Jorge Miranda declara confiança no bom senso do Presidente da República no que concerne às medidas implementadas, sublinhando ainda um fator “extremamente positivo”: o bom entendimento entre Presidente e o governo. “Com certeza que são as medidas que mais consideram necessárias e adequadas”, diz ao JUP.
O professor da FDUL destaca o 64º. artigo da Constituição que diz que os cidadãos têm “o direito à protecção da saúde e o dever de a defender e promover”, incluindo também que o estado tem o dever de definir medidas de medicina preventiva. “Portanto, este confinamento é muito desagradável, muito aborrecido, tem consequências económicas destrutivas, mas não é só em Portugal”, conclui Jorge Miranda.
A polémica comemoração do 25 de Abril de 2020
Jorge Miranda considera que a comemoração do 25 de Abril deve realizar-se sempre, apesar de serem discutíveis os termos em que a celebração se realiza. Porém, apoia os termos previstos da comemoração deste ano determinados em Assembleia da República. “Se a AR funciona para debates com o Governo para aprovação de leis, não se compreende que não se faça uma cerimónia solene comemorativa do 25 de Abril”, acresce o professor.
O professor universitário afirma ainda que não compreende o facto de haver pessoas que aceitam que a Assembleia se reúna em várias ocasiões e não aceitam que se reúna em dia célebre e de “grandíssima importância” para o país.
“A comemoração do 25 de Abril é sempre simbólica porque já é uma data histórica, portanto é sempre um símbolo que se vai sempre celebrar”, afirma. Com isto, afirma ainda que as precauções deliberadas pelo Presidente da AR com o consentimento do Presidente da República são acertadas e conscientes.
Agostinho Guedes considera que, tendo em conta as condições presentes, a data deve ser celebrada, não desfazendo da sensatez e cuidado de forma a impedir novos contágios. No que diz respeito à cerimónia no parlamento, afirma que, caso sejam tomadas as medidas necessárias para prevenir, não nota desvantagens.
“Acho que as pessoas terão dificuldade em compreender porque é que, por exemplo, não podem ir aos funerais dos seus entes queridos, ou porque não podem casar e não podem convidar as pessoas, e ao mesmo tempo se podem fazer celebrações destas”, admite.

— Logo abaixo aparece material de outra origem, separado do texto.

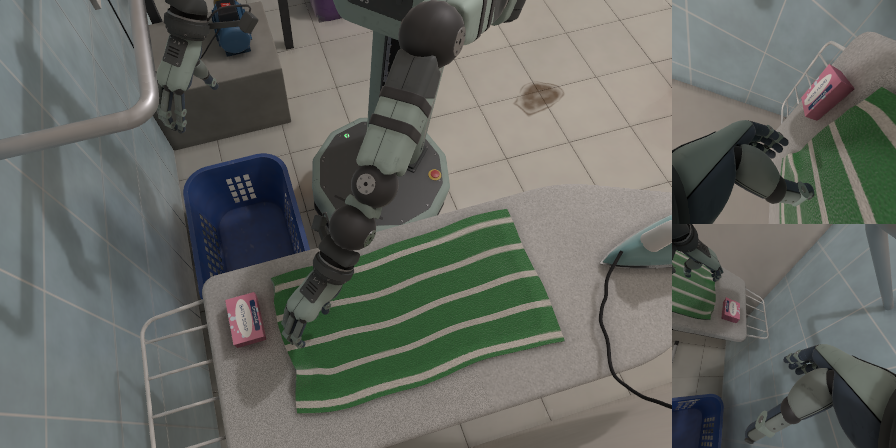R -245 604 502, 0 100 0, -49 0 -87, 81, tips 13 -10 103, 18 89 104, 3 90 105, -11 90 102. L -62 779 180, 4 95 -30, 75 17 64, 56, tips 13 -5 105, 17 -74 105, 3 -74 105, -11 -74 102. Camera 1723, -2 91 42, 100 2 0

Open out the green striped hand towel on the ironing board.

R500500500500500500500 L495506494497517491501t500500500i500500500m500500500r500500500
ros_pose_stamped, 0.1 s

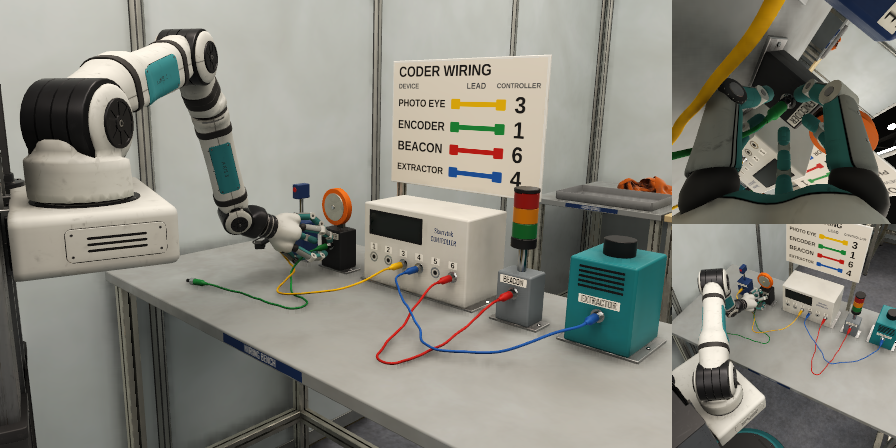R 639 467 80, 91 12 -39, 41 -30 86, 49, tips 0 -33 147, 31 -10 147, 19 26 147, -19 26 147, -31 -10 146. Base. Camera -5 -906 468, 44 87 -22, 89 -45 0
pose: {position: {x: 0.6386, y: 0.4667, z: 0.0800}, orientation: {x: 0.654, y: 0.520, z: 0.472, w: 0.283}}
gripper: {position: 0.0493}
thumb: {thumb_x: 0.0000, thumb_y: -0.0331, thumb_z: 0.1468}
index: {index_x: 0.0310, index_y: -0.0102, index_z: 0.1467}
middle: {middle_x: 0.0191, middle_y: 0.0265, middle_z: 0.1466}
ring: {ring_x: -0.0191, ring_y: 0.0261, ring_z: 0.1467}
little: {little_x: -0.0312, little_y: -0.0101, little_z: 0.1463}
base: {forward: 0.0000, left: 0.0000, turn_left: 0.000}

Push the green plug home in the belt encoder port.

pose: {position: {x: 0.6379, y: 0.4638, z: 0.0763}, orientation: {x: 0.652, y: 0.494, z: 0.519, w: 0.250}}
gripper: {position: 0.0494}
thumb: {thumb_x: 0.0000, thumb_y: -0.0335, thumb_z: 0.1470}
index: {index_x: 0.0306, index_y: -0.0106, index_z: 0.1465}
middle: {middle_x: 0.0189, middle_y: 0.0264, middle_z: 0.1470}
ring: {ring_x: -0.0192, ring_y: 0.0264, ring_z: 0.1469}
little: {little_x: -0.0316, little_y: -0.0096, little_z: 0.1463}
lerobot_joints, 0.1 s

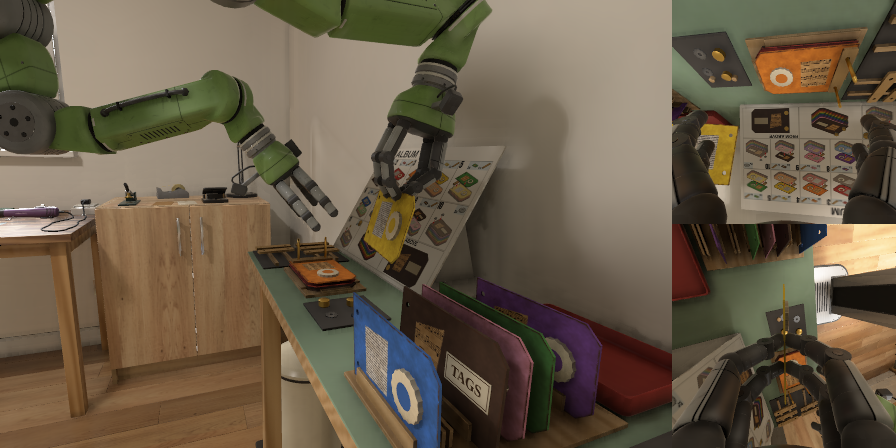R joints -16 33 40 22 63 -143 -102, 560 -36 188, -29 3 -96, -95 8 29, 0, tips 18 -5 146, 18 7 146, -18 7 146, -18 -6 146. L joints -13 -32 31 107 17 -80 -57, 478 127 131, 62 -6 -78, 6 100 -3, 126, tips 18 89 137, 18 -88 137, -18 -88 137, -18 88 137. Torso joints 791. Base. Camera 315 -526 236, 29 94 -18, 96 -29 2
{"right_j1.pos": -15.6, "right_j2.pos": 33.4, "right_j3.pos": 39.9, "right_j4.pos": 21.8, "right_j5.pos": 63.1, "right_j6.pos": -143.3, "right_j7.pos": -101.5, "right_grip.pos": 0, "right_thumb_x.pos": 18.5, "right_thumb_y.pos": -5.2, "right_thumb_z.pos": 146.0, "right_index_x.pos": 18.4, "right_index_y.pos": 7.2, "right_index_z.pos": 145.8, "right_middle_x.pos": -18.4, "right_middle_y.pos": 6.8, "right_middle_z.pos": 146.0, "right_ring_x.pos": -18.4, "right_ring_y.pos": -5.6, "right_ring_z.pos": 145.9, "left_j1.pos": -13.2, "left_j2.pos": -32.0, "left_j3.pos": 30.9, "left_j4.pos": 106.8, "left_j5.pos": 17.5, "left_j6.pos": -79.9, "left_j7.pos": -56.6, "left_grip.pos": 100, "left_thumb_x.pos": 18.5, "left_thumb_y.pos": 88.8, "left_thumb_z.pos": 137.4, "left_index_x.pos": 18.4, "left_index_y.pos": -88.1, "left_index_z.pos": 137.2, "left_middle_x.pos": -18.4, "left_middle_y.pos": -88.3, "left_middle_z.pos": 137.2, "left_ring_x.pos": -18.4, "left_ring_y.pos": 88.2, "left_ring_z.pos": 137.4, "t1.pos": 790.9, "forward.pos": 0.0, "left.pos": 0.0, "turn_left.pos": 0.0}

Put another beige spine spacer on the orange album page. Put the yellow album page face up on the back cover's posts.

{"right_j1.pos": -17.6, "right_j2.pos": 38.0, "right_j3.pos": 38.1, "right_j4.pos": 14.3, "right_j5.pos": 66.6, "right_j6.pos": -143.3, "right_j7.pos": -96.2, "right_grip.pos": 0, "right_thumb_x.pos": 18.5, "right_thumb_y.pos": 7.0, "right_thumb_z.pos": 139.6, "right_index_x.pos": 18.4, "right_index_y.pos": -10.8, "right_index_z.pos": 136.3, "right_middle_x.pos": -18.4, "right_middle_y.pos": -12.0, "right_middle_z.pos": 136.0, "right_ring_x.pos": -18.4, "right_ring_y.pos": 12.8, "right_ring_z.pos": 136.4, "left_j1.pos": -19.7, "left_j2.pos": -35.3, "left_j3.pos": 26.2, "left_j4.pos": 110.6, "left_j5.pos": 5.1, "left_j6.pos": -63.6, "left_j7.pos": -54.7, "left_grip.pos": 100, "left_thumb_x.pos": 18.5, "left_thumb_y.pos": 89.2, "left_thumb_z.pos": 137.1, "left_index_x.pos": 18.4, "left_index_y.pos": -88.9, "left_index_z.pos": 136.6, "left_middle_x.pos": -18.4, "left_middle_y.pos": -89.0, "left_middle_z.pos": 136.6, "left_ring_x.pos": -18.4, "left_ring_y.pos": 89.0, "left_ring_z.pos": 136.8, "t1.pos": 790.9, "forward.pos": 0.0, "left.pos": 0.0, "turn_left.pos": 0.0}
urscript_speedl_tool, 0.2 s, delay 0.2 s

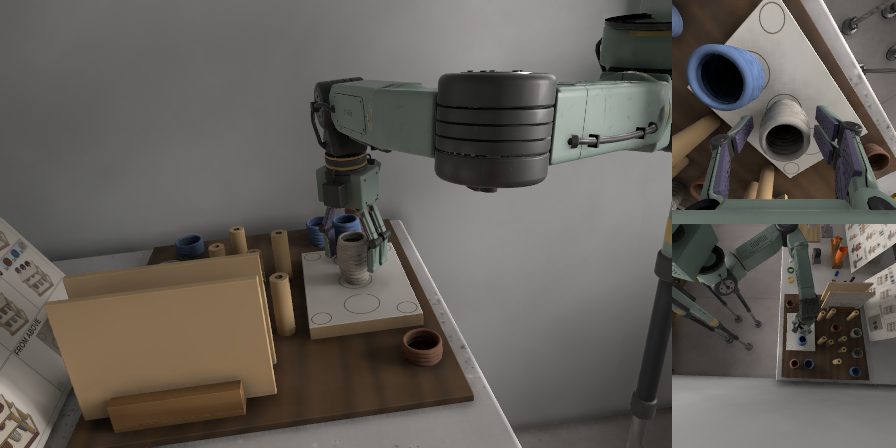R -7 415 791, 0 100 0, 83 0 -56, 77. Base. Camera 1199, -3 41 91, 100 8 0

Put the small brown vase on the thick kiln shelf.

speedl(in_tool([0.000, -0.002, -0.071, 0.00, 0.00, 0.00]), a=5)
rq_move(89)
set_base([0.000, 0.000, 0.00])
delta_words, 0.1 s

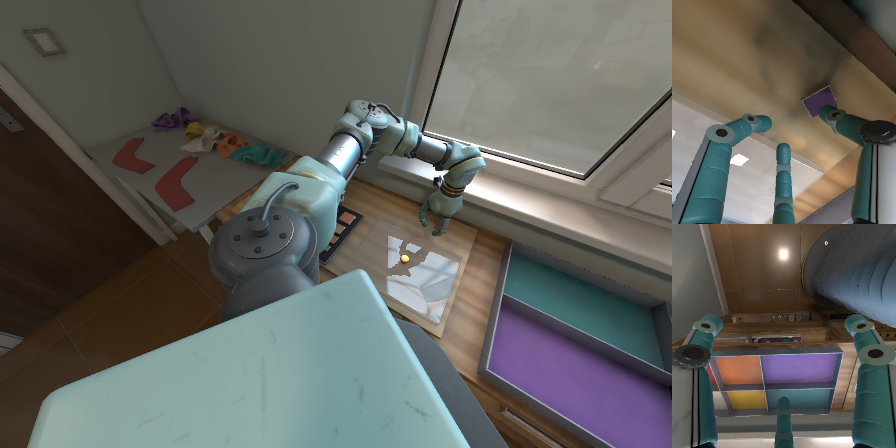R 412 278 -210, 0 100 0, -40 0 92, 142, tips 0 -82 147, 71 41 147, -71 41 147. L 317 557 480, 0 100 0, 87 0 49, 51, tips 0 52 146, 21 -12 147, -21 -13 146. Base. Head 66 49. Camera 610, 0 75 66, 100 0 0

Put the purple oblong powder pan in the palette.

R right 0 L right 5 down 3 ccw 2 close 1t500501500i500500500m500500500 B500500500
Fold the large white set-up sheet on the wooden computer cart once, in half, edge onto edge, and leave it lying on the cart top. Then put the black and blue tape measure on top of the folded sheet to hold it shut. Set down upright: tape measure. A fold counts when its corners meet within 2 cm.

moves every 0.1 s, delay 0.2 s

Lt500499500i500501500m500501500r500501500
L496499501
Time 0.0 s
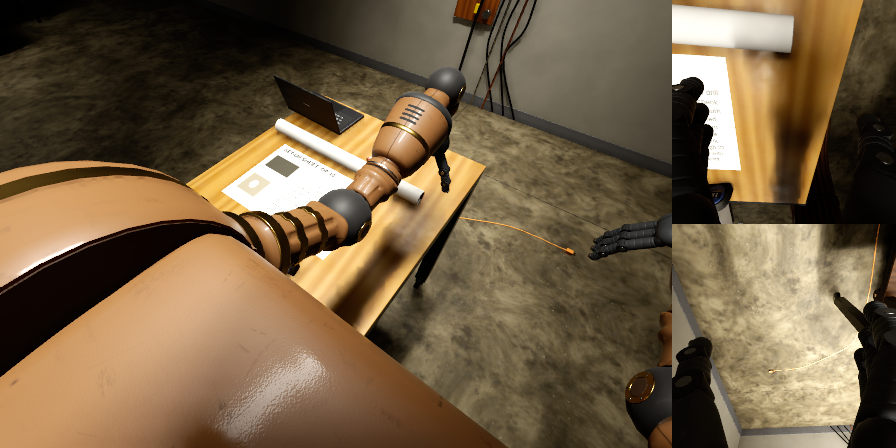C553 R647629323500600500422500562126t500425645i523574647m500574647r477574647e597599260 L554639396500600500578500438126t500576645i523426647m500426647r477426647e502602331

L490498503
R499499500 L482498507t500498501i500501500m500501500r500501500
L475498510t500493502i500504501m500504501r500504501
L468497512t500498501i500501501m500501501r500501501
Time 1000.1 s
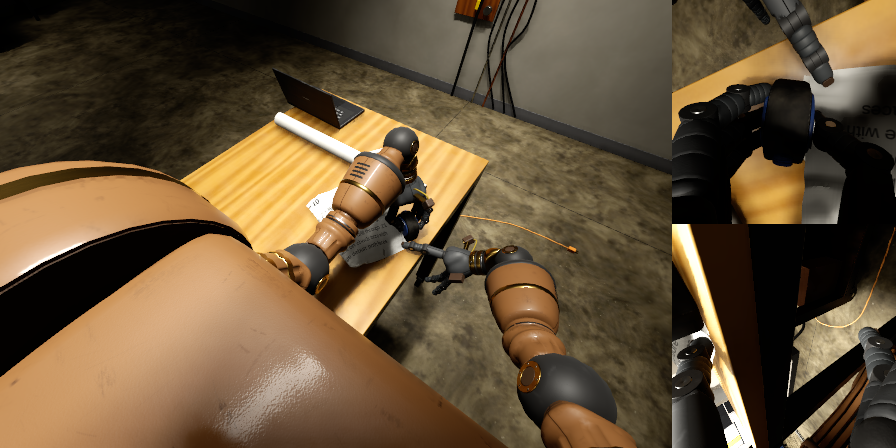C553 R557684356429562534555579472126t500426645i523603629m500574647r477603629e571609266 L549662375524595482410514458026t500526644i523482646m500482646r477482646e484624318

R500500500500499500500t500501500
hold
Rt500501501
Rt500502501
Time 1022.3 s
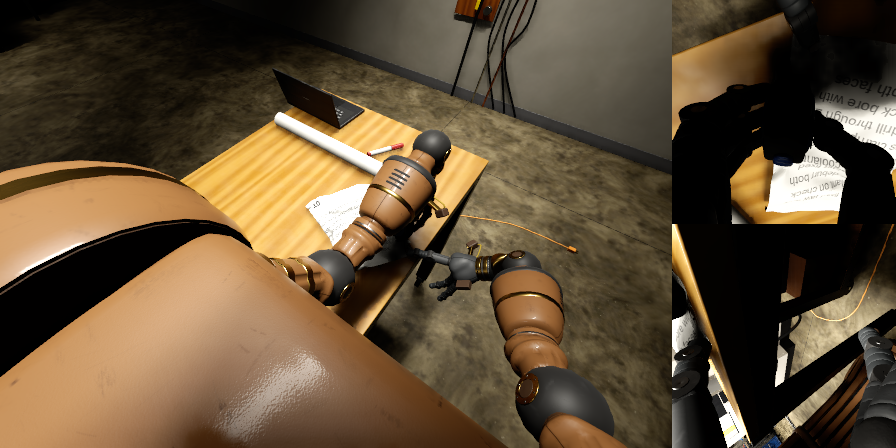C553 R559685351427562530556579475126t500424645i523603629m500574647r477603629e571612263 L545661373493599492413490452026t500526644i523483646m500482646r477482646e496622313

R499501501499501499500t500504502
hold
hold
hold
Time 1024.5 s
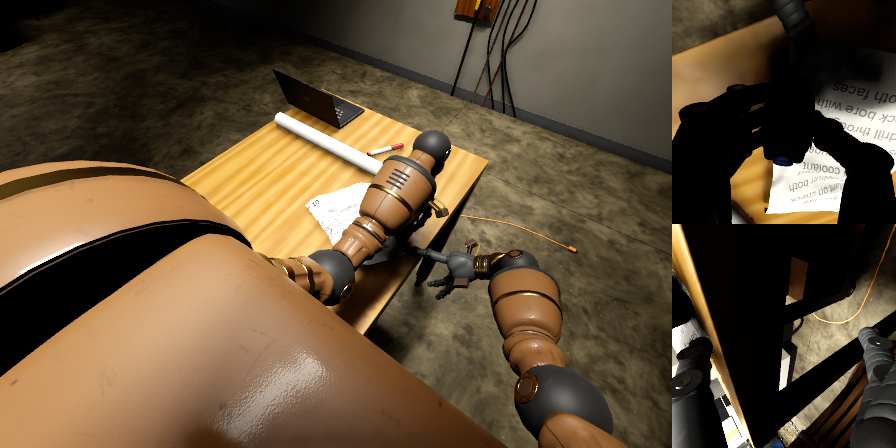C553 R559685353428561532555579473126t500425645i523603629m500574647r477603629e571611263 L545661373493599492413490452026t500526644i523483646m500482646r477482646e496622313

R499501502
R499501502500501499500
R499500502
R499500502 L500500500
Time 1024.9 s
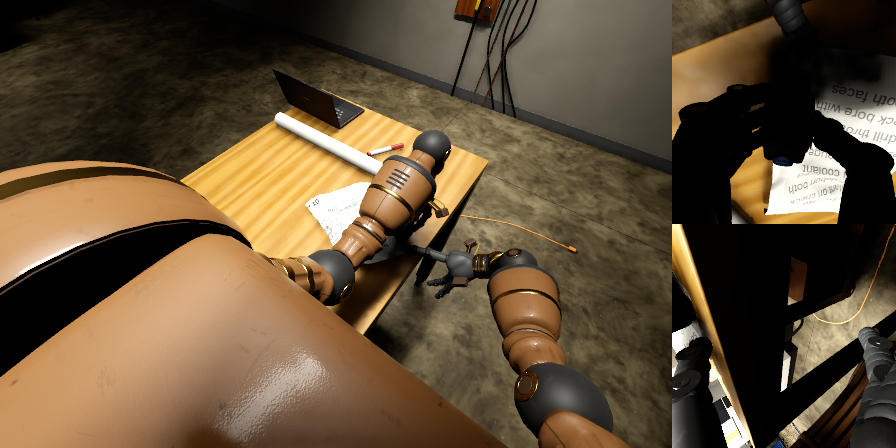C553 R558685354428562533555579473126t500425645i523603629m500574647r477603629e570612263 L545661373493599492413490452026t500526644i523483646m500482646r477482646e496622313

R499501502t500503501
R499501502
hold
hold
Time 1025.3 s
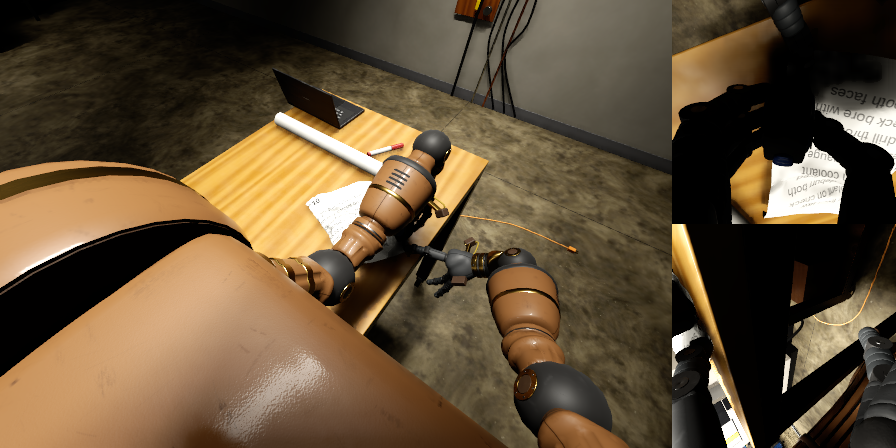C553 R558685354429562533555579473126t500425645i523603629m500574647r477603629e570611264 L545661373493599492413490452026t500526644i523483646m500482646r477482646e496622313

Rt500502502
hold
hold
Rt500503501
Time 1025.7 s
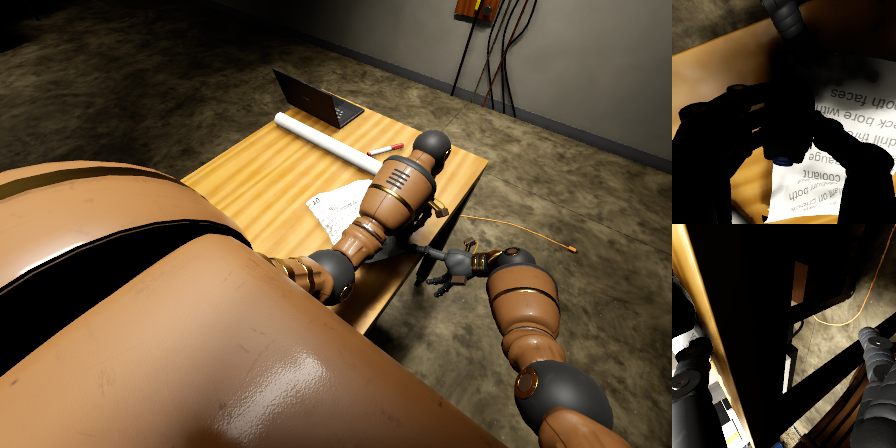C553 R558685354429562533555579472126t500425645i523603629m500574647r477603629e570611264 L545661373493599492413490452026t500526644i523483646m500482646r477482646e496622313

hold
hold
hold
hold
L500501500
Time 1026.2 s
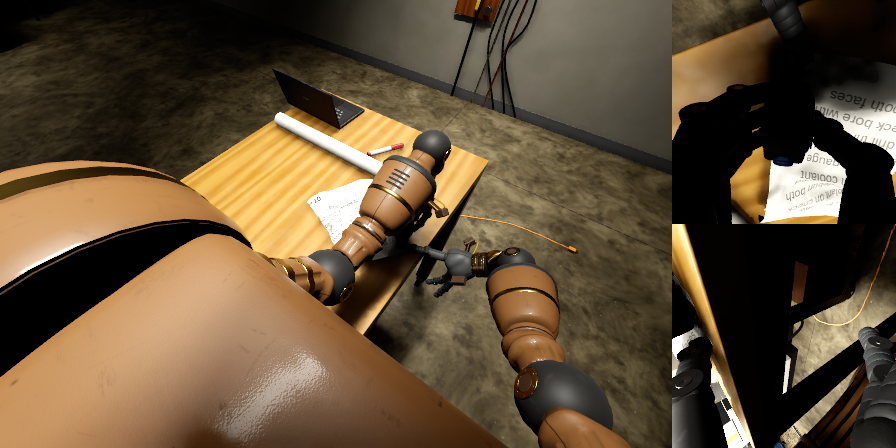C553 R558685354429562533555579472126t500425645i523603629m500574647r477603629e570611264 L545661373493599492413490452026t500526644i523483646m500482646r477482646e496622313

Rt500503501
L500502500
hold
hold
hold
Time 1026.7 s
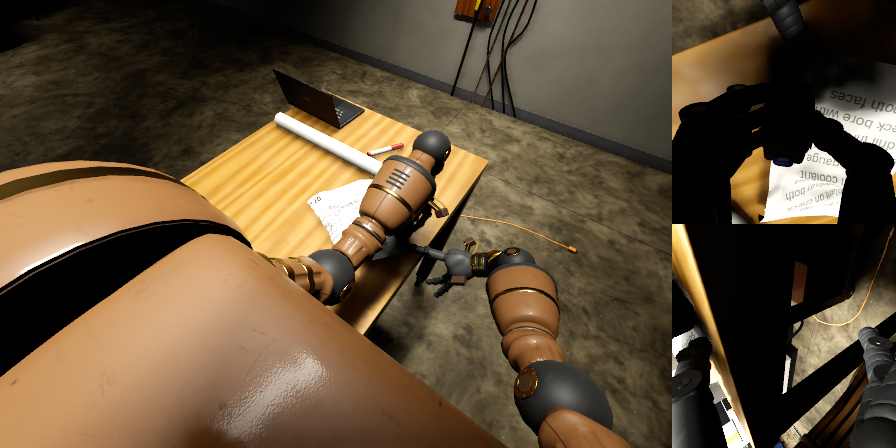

Pode haver uma sensação de que os deputados criam normas para o comum dos Portugueses e depois não aplicam a eles próprios – “esse é o perigo”.
No entanto, o professor sublinha ainda que é impensável assumir que pessoas que defendem que o 25 de Abril deve ser celebrado de outra maneira sejam incorretamente descritas como pessoas contra o 25 de Abril. “Acho que para o 25 de abril deve ser celebrado podemos, por exemplo, ir para as varandas com os cravos e com as bandeiras”, acrescenta.
A liberdade após a crise pandémica
“O meu medo é que as pessoas, pelo facto de terem medo destas coisas, aceitem limitações à sua liberdade que de outra forma não aceitariam. Foi uma coisa que me perturbou um pouco no início”, afirma Agostinho Guedes.
O medo do contágio pode levar a uma aceitação desmedida de realidades outrora impensáveis. Agostinho Guedes considera que “é sempre mau tomar decisões com base no medo. É a pior coisa que se pode fazer”. O professor considera que a época anterior ao 25 de Abril, onde a existência era marcada pelo medo – medo de falar, medo de chamar à atenção das autoridades – já foi suficiente.
“Nós portugueses aprendemos a viver com medo durante 48 anos. E eu não gostava que esta geração aprendesse a viver com medo. Quem toma decisões com base no medo não é uma pessoa livre”, admite Agostinho Guedes
O entrevistado ressalta ainda o receio de que o Estado comece a “vender” às pessoas, um pouco na linha do que já tem vindo a acontecer, a ideia de que o Estado consegue resolver os problemas de todos, que consegue proteger as pessoas contra todos os males e que em troca disso exige limitações à liberdade das pessoas para além daquilo que é razoável.
“É assim que as ditaduras proliferam. As ditaduras assentam em dois pilares: por um lado o medo, e por outro lado o facto de fazerem as pessoas acreditar que estão a ser protegidas”, conclui Agostinho Guedes.